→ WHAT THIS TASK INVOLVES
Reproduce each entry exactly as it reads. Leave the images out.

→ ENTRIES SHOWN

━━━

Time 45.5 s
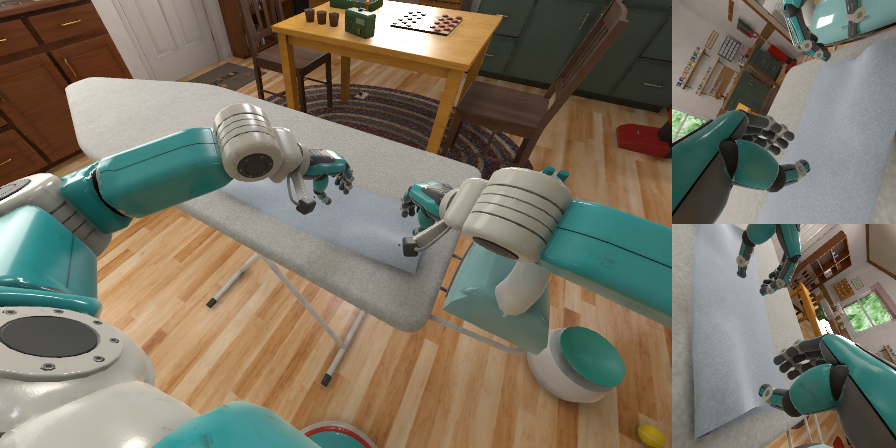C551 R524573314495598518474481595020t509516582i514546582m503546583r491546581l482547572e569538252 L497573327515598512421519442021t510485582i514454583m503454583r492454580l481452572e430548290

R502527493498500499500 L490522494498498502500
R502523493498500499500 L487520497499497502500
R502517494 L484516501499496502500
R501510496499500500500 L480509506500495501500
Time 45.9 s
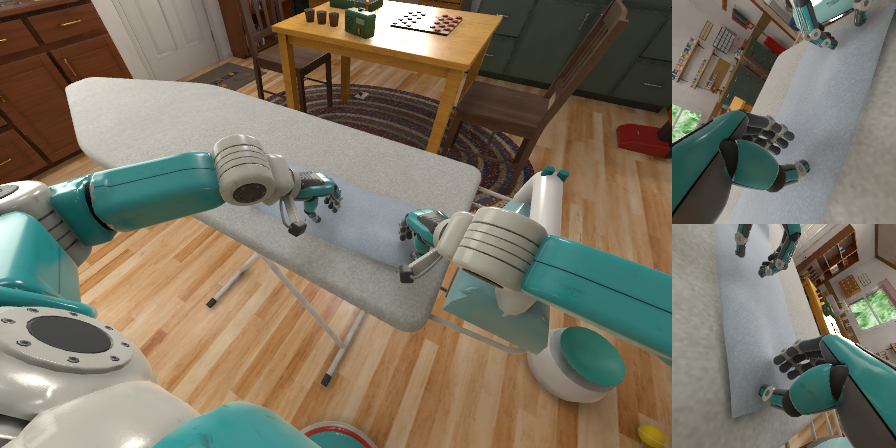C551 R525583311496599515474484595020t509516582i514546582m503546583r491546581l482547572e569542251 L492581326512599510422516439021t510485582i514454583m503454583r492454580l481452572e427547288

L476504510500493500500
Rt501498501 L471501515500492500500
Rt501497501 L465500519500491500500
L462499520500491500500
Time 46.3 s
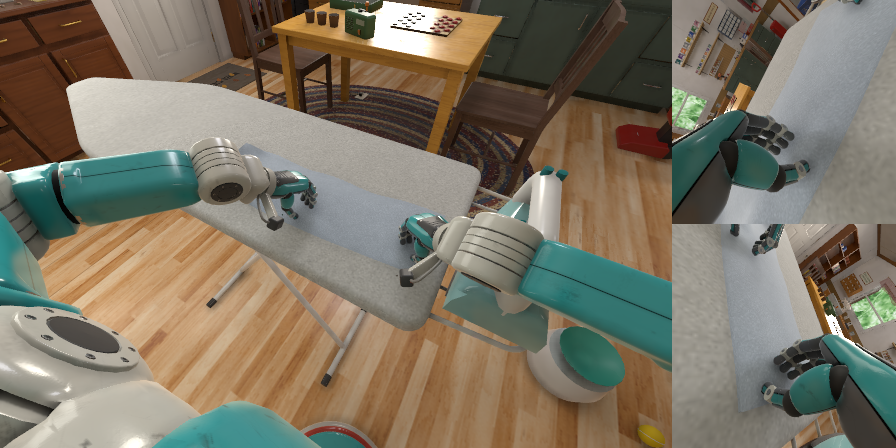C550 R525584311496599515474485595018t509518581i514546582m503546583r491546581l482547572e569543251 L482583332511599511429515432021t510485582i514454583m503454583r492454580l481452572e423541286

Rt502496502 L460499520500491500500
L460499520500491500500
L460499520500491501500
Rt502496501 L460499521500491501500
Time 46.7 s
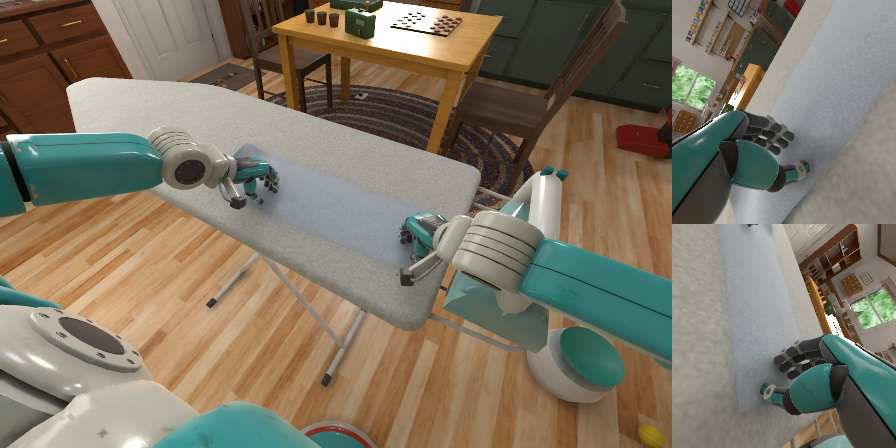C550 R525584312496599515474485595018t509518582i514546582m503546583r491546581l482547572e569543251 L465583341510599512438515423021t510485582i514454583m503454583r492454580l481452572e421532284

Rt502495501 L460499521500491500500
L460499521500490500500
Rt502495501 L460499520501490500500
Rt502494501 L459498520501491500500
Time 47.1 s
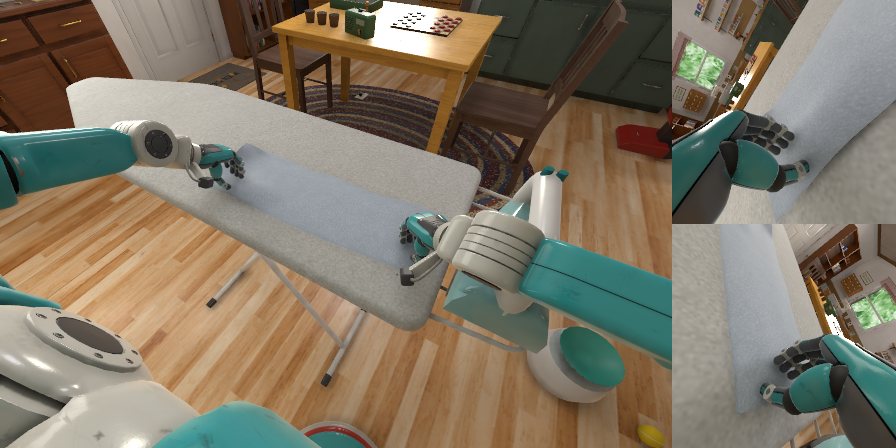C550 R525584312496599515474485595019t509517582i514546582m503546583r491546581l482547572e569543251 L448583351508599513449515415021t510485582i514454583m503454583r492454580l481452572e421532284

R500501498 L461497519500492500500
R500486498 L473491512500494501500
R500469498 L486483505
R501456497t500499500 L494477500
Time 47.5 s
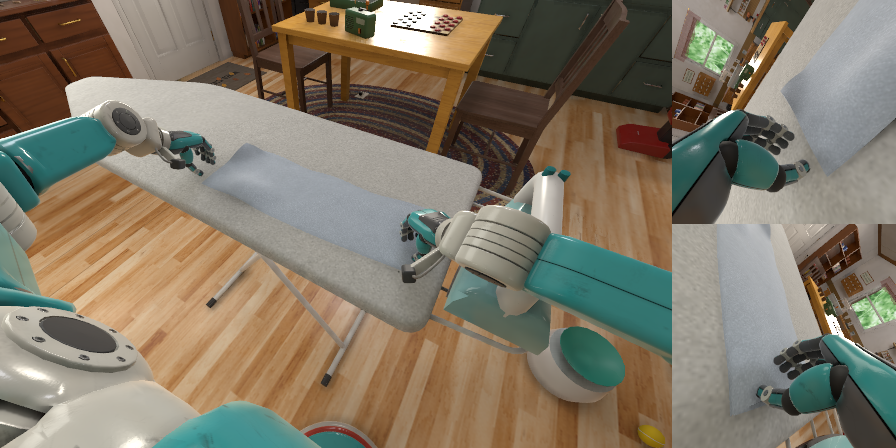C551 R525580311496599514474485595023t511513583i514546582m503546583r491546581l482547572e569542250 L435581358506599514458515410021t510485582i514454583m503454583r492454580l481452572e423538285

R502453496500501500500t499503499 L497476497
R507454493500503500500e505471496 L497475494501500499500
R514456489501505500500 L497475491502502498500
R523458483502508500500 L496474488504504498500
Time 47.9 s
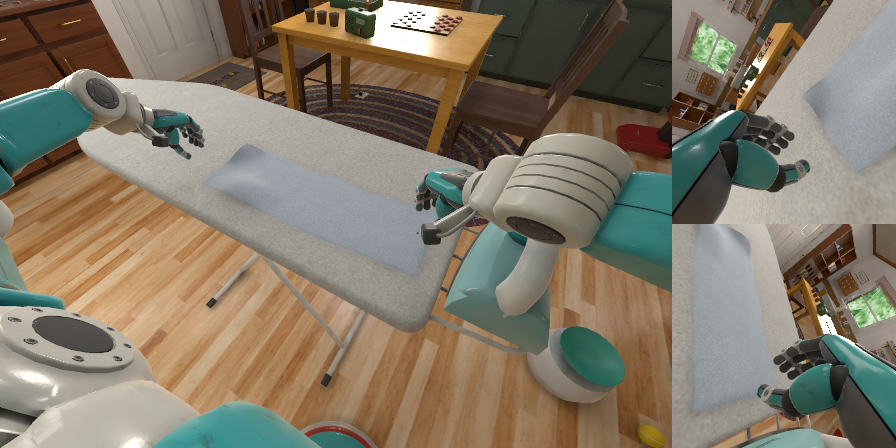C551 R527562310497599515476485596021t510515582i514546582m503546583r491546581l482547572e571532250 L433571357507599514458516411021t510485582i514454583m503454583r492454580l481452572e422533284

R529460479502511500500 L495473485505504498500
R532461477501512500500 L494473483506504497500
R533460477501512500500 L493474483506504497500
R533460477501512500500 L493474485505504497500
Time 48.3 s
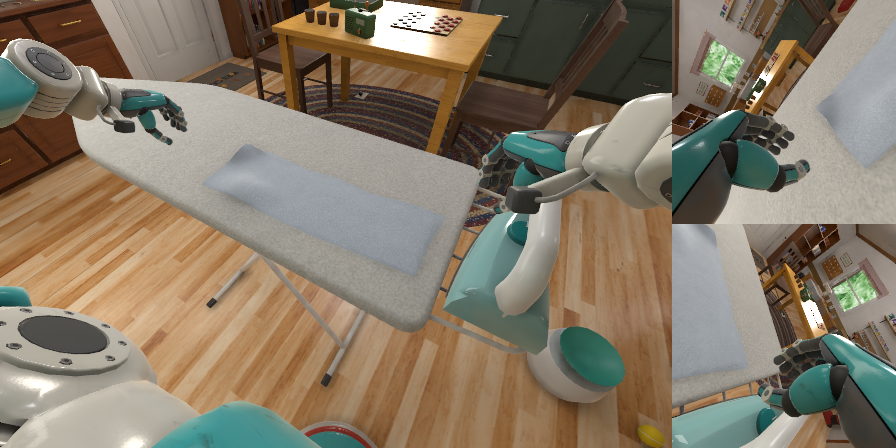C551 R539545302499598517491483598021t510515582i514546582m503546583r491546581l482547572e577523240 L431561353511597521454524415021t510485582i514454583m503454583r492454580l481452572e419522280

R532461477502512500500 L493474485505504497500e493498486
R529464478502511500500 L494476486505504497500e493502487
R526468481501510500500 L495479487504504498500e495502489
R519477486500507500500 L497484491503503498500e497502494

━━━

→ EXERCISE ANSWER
Time 45.5 s
C551 R524573314495598518474481595020t509516582i514546582m503546583r491546581l482547572e569538252 L497573327515598512421519442021t510485582i514454583m503454583r492454580l481452572e430548290

R502527493498500499500 L490522494498498502500
R502523493498500499500 L487520497499497502500
R502517494 L484516501499496502500
R501510496499500500500 L480509506500495501500
Time 45.9 s
C551 R525583311496599515474484595020t509516582i514546582m503546583r491546581l482547572e569542251 L492581326512599510422516439021t510485582i514454583m503454583r492454580l481452572e427547288

L476504510500493500500
Rt501498501 L471501515500492500500
Rt501497501 L465500519500491500500
L462499520500491500500
Time 46.3 s
C550 R525584311496599515474485595018t509518581i514546582m503546583r491546581l482547572e569543251 L482583332511599511429515432021t510485582i514454583m503454583r492454580l481452572e423541286

Rt502496502 L460499520500491500500
L460499520500491500500
L460499520500491501500
Rt502496501 L460499521500491501500
Time 46.7 s
C550 R525584312496599515474485595018t509518582i514546582m503546583r491546581l482547572e569543251 L465583341510599512438515423021t510485582i514454583m503454583r492454580l481452572e421532284

Rt502495501 L460499521500491500500
L460499521500490500500
Rt502495501 L460499520501490500500
Rt502494501 L459498520501491500500
Time 47.1 s
C550 R525584312496599515474485595019t509517582i514546582m503546583r491546581l482547572e569543251 L448583351508599513449515415021t510485582i514454583m503454583r492454580l481452572e421532284

R500501498 L461497519500492500500
R500486498 L473491512500494501500
R500469498 L486483505
R501456497t500499500 L494477500
Time 47.5 s
C551 R525580311496599514474485595023t511513583i514546582m503546583r491546581l482547572e569542250 L435581358506599514458515410021t510485582i514454583m503454583r492454580l481452572e423538285

R502453496500501500500t499503499 L497476497
R507454493500503500500e505471496 L497475494501500499500
R514456489501505500500 L497475491502502498500
R523458483502508500500 L496474488504504498500
Time 47.9 s
C551 R527562310497599515476485596021t510515582i514546582m503546583r491546581l482547572e571532250 L433571357507599514458516411021t510485582i514454583m503454583r492454580l481452572e422533284

R529460479502511500500 L495473485505504498500
R532461477501512500500 L494473483506504497500
R533460477501512500500 L493474483506504497500
R533460477501512500500 L493474485505504497500
Time 48.3 s
C551 R539545302499598517491483598021t510515582i514546582m503546583r491546581l482547572e577523240 L431561353511597521454524415021t510485582i514454583m503454583r492454580l481452572e419522280

R532461477502512500500 L493474485505504497500e493498486
R529464478502511500500 L494476486505504497500e493502487
R526468481501510500500 L495479487504504498500e495502489
R519477486500507500500 L497484491503503498500e497502494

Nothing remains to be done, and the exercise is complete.